The deal calls for VTech to pay AT&T royalties based on net sales for the brand. That is expected to amount to about 4% of net sales, according to VTech chairman Allan Wong, ranging from $10 million in 2000 up to $21 million in 2009. VTech also has the right to renew the brand license for another five years.

Under the agreement, the approximately 4,500 Lucent Consumer Products employees located in Eatontown, Parsippany and Murray Hill, N.J., and another 200 in manufacturing and repair locations in Guadalajara and Reynosa, Mexico, will transfer to VTech.

VTech plans to continue to market VTech-brand phones as well as the AT&T line, using separate sales and service operations, to address different markets. “The brands will be run separately to a great extent,” said VTech managing director Paul Murphy, “with separate sales organizations selling to the retail channels. Externally it will look like two different operations, while internally we will leverage our core operations.”

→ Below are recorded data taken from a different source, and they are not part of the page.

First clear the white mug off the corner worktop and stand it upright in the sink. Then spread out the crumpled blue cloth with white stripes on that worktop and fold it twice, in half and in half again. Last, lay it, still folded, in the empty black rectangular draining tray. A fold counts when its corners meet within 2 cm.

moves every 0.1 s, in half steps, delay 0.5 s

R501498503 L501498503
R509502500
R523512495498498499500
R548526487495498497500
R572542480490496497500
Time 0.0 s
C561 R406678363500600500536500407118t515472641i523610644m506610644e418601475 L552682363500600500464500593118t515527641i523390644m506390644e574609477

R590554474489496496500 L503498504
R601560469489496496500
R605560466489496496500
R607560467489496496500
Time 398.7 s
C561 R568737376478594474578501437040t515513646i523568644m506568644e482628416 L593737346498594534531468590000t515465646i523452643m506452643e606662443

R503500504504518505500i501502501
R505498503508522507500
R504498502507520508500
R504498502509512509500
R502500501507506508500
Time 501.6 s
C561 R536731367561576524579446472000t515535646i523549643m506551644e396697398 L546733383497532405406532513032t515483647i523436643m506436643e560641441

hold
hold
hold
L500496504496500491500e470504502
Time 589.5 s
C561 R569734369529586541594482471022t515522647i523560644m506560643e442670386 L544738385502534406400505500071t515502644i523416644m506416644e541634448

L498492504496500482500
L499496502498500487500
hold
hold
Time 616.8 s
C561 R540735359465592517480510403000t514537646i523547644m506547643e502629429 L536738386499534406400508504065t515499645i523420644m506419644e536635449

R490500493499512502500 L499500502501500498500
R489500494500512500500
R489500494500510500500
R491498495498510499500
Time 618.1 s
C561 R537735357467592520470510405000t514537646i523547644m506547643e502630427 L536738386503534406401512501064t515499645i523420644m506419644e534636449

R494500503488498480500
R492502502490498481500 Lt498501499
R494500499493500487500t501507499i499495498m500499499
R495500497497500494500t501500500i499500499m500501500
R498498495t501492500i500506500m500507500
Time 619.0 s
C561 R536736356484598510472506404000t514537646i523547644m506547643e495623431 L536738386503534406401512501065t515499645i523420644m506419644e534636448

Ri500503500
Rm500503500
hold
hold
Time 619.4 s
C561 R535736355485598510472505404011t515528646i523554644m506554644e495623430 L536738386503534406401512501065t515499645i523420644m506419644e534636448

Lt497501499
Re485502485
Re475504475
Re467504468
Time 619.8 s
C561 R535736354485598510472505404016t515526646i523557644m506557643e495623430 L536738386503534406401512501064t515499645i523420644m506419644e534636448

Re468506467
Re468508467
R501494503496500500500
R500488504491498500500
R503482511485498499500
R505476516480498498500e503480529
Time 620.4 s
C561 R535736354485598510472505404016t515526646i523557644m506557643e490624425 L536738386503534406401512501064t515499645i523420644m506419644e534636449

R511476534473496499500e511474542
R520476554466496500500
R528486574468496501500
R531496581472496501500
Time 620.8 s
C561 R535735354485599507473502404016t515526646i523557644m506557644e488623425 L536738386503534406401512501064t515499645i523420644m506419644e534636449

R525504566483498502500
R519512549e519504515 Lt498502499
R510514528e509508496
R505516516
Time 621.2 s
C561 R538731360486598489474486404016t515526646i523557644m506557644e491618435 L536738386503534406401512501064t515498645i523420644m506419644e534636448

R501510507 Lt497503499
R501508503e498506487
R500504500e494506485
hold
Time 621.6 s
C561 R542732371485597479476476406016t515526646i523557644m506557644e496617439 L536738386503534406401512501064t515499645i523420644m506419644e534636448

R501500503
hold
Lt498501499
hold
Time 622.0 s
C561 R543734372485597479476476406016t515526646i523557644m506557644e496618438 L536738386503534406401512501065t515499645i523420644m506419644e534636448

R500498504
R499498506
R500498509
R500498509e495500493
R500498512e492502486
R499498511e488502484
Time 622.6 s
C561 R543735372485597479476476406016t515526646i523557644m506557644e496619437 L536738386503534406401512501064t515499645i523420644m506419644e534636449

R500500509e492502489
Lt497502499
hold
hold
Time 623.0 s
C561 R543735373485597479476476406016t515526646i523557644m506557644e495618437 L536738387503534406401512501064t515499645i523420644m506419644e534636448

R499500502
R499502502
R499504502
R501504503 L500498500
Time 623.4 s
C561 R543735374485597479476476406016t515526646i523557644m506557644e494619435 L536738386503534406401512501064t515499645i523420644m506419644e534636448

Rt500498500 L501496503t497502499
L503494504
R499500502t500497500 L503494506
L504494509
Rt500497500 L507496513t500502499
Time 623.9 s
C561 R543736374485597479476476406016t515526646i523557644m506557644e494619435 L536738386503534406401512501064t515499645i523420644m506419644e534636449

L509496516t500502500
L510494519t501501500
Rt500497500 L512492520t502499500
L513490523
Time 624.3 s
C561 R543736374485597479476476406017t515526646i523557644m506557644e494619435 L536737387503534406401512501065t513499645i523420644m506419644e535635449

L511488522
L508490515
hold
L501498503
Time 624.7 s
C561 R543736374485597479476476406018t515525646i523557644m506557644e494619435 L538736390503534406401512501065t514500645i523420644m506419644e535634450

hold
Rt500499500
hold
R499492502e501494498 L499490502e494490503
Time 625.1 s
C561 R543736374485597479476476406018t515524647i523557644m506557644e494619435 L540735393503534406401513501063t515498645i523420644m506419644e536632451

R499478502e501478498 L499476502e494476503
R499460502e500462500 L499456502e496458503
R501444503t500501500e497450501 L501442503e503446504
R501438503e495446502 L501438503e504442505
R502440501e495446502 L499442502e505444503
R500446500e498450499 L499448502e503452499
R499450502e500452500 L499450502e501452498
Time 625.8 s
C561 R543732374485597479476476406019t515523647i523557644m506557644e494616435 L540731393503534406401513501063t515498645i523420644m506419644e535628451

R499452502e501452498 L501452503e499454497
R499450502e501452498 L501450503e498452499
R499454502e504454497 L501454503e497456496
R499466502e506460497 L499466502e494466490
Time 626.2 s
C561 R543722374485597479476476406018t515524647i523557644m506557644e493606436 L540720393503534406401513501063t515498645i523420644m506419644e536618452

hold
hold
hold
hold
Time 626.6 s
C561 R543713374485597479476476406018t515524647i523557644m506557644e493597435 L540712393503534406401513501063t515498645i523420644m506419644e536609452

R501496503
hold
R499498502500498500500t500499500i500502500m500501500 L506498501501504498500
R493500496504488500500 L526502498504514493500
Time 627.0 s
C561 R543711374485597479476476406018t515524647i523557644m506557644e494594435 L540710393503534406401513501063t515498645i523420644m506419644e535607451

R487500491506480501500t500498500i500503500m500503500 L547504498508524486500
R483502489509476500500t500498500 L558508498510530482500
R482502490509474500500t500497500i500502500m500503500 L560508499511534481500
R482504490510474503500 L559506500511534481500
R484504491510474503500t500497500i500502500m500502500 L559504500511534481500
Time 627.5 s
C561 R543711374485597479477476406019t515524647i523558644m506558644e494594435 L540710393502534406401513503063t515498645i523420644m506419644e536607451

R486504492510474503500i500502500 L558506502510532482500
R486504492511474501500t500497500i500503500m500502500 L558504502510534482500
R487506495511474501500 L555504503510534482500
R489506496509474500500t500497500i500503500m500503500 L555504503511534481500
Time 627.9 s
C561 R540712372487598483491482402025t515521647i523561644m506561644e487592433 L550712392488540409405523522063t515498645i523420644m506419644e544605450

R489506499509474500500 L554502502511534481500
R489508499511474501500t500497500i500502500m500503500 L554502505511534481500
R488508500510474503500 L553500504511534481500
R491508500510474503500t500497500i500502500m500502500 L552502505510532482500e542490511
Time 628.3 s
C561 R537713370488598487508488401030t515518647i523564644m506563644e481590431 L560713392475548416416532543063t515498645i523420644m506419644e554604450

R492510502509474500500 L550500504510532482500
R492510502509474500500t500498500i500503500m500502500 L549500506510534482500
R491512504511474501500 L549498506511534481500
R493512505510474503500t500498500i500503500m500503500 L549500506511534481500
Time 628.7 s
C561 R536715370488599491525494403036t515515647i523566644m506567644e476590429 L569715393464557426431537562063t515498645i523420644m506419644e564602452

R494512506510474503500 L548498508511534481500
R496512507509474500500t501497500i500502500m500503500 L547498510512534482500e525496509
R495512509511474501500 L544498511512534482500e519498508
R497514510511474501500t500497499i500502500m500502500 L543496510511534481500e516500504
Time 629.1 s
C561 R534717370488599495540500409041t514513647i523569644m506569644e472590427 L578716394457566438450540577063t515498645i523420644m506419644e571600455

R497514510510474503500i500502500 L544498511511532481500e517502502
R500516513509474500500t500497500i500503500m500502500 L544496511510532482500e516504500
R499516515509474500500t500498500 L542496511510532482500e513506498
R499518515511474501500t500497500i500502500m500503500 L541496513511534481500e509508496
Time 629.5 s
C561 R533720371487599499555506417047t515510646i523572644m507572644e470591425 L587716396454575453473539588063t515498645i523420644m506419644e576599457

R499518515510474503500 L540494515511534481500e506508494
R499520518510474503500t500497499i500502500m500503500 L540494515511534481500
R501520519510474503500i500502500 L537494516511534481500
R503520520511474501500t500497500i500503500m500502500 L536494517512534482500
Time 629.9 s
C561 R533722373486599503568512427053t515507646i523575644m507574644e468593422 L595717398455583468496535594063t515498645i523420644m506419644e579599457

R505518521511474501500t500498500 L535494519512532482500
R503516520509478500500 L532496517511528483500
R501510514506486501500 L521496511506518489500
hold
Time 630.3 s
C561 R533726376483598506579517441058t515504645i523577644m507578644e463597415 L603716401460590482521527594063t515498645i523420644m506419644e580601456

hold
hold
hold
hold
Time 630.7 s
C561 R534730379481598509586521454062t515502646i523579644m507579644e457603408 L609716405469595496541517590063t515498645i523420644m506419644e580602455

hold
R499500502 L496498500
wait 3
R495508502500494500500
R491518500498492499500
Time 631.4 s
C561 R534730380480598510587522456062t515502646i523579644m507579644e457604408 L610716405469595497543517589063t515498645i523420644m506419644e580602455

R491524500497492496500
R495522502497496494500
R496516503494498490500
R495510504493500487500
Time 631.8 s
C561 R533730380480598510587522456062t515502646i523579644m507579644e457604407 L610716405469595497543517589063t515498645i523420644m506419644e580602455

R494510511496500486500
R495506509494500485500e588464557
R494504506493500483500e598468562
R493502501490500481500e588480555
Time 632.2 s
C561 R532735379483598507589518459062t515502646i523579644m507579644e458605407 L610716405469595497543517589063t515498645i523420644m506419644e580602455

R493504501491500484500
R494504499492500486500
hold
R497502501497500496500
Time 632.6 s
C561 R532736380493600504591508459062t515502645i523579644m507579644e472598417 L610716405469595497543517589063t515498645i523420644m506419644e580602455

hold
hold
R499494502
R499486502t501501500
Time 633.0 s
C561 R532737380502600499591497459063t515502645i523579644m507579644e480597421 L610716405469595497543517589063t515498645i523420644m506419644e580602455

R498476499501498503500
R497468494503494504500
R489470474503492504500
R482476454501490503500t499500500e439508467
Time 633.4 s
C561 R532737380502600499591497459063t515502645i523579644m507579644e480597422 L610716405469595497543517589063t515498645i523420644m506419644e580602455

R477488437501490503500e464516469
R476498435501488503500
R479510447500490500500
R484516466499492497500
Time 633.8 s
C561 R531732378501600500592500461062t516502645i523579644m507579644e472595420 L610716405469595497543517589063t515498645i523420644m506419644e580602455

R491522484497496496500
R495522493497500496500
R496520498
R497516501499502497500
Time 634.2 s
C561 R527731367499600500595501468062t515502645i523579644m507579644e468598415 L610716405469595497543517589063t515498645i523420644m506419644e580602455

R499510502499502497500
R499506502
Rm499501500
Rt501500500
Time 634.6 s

He added that the AT&T brand will continue to be operated out of New Jersey, although the offices in Murray Hill and Parsippany will be consolidated.

“The acquisition substantially strengthens our position as a global leader in consumer communications by increasing our presence in the U.S., where we sold about 8 million 900MHz cordless phones in our 1998-1999 fiscal year,” said Wong. “The transaction immediately doubles the size of our telecommunication products business, which generated U.S. $555.3 million in sales in the fiscal-year 1998-1999.”

He added that the acquisition allows VTech to increase its target of sales of $1.8 billion in 2003 to $2.5 billion for that year.

VTech currently operates five companies in three cities, including VTech Communications of Beaverton, Ore., which markets the VTech-brand telephones.

VTech is no stranger to AT&T and Lucent, having supplied it with cordless phones for many years. “Lucent has for many years been one of our most important customers, and we already enjoy a close working relationship with Lucent people,” Wong said.

The acquisition marks the latest turn in the Consumer Products Group’s recent turbulent history. In 1997, Lucent Consumer Products joined forces with Philips to form a worldwide joint venture that was subsequently dissolved a year later in the fall of 1998. Since that time the Lucent Consumer Products Group has been for sale, and the wireless portion of the group was split off and sold to Motorola.

The Philips/Lucent effort had included not only the wireless group but also the leased phone business, which is also being sold separately, bringing the total number of employees at that time closer to 6,000.

VTech is faced with turning around a company that has recently posted significant losses of $115 million in 1998 and $37 million in the first 10 months of 1999, according to Wong. However, Murphy pointed out that the 1998 losses came during the time of the Philips/Lucent joint venture when the company included cellular as well as consumer wireline phones.

VTech executives have expressed optimism about turning the company around by leveraging the AT&T brand, which commands a premium price and is a leading brand, especially in the U.S., and through its ability to lower costs and manage the company more efficiently.

At the same time, Wong expects to expand the company’s telephone offerings. “VTech has concentrated almost exclusively on cordless phones,” he said. “This allows us to expand our line into feature phones, including corded phones, as well as products such as Internet phones and wireless Internet browsers.”

While Lucent has wanted to divest itself of the Consumer Products Division for some time because it is not its core business, Murphy said, VTech sees the agreement as an opportunity “because consumer phones is our core business.”

“This is quite a major development. It is very exciting,” said market analyst Peter Arato of NPD Intelect. “This will make VTech an even stronger market leader in cordless, with two very strong brand names, and it will also help them to address two price tiers in the market.”